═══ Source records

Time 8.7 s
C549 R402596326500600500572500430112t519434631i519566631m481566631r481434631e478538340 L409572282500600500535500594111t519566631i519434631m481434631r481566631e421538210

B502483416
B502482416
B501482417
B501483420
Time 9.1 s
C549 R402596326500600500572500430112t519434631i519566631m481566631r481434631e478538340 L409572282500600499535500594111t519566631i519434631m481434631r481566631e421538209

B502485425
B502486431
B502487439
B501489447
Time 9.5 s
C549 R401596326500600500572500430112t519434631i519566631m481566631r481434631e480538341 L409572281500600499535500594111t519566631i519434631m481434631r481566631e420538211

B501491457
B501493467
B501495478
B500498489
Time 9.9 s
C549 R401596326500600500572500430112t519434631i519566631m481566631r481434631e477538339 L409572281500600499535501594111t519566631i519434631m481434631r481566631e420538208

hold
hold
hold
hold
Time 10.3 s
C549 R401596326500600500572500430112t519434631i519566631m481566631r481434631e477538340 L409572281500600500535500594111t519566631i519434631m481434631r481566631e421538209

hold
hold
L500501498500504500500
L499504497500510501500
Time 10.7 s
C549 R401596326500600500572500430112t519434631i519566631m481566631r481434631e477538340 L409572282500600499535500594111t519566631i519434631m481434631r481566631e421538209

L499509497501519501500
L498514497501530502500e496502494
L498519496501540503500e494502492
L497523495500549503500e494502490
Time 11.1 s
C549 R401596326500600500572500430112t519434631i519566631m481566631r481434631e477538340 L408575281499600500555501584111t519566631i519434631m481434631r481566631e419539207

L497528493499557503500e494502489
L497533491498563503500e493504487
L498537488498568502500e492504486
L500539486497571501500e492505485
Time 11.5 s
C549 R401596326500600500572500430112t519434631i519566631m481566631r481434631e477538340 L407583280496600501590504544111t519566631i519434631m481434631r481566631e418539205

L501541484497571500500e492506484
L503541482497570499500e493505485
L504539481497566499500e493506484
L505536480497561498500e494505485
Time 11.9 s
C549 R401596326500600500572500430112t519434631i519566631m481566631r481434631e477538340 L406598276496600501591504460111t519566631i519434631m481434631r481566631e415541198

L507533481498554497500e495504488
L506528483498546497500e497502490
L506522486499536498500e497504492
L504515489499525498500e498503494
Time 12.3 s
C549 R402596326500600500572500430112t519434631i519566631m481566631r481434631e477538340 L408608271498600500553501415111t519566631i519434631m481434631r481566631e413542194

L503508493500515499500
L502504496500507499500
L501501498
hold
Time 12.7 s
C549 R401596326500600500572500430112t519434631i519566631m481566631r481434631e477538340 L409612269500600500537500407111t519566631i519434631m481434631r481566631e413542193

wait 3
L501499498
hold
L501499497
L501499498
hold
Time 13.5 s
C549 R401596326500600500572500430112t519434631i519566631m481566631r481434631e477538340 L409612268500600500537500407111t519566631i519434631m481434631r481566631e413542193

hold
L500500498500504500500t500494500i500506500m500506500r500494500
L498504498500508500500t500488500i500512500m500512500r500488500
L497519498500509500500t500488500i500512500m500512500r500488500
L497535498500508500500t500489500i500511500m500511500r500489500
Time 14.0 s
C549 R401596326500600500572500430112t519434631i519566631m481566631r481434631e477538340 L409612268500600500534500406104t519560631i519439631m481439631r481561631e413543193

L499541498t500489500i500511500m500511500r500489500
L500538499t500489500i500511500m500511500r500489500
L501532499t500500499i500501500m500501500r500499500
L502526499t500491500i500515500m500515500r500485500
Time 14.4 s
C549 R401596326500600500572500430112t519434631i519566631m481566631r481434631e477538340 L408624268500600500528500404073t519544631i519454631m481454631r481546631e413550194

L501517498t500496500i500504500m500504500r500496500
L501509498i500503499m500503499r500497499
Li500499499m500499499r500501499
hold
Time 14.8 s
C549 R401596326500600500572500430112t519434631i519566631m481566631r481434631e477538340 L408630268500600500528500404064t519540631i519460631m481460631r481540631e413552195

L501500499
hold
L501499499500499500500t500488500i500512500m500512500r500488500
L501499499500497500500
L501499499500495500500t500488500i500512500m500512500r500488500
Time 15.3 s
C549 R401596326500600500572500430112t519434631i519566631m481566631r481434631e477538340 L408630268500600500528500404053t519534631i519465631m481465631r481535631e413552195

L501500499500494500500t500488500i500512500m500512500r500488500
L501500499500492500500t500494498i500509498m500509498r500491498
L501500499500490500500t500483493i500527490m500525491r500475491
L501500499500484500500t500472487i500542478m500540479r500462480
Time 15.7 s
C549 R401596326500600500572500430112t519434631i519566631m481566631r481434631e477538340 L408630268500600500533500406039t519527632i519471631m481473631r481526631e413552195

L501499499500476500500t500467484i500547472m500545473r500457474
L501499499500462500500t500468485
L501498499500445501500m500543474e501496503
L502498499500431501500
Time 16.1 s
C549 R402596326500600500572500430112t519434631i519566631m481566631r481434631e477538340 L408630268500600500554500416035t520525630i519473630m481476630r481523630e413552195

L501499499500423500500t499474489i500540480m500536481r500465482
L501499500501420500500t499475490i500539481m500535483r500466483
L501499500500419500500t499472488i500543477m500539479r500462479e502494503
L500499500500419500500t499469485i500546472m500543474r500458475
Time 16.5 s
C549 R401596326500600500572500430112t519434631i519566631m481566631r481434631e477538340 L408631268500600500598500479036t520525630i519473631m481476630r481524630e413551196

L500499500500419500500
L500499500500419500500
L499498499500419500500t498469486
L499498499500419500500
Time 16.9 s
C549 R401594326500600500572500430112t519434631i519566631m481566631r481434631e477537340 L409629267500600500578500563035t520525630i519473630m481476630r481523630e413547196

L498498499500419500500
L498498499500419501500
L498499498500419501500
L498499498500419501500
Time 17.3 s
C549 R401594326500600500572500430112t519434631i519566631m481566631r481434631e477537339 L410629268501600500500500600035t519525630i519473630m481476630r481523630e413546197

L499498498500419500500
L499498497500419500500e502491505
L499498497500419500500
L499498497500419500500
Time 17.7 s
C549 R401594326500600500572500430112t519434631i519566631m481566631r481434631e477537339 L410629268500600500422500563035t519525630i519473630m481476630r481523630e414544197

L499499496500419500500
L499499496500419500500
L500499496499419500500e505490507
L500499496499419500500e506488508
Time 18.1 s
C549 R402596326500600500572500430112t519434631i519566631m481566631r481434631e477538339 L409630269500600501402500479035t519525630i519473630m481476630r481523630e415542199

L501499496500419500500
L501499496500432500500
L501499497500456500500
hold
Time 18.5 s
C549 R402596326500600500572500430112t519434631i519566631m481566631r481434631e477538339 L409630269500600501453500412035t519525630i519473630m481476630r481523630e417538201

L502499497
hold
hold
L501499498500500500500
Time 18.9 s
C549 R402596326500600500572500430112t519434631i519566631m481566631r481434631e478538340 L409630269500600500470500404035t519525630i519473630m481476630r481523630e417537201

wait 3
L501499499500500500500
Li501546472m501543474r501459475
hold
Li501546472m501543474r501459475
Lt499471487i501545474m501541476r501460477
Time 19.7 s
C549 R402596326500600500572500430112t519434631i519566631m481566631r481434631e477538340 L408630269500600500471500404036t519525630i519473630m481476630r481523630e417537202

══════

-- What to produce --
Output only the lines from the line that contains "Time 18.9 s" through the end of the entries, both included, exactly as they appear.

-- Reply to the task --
Time 18.9 s
C549 R402596326500600500572500430112t519434631i519566631m481566631r481434631e478538340 L409630269500600500470500404035t519525630i519473630m481476630r481523630e417537201

wait 3
L501499499500500500500
Li501546472m501543474r501459475
hold
Li501546472m501543474r501459475
Lt499471487i501545474m501541476r501460477
Time 19.7 s
C549 R402596326500600500572500430112t519434631i519566631m481566631r481434631e477538340 L408630269500600500471500404036t519525630i519473630m481476630r481523630e417537202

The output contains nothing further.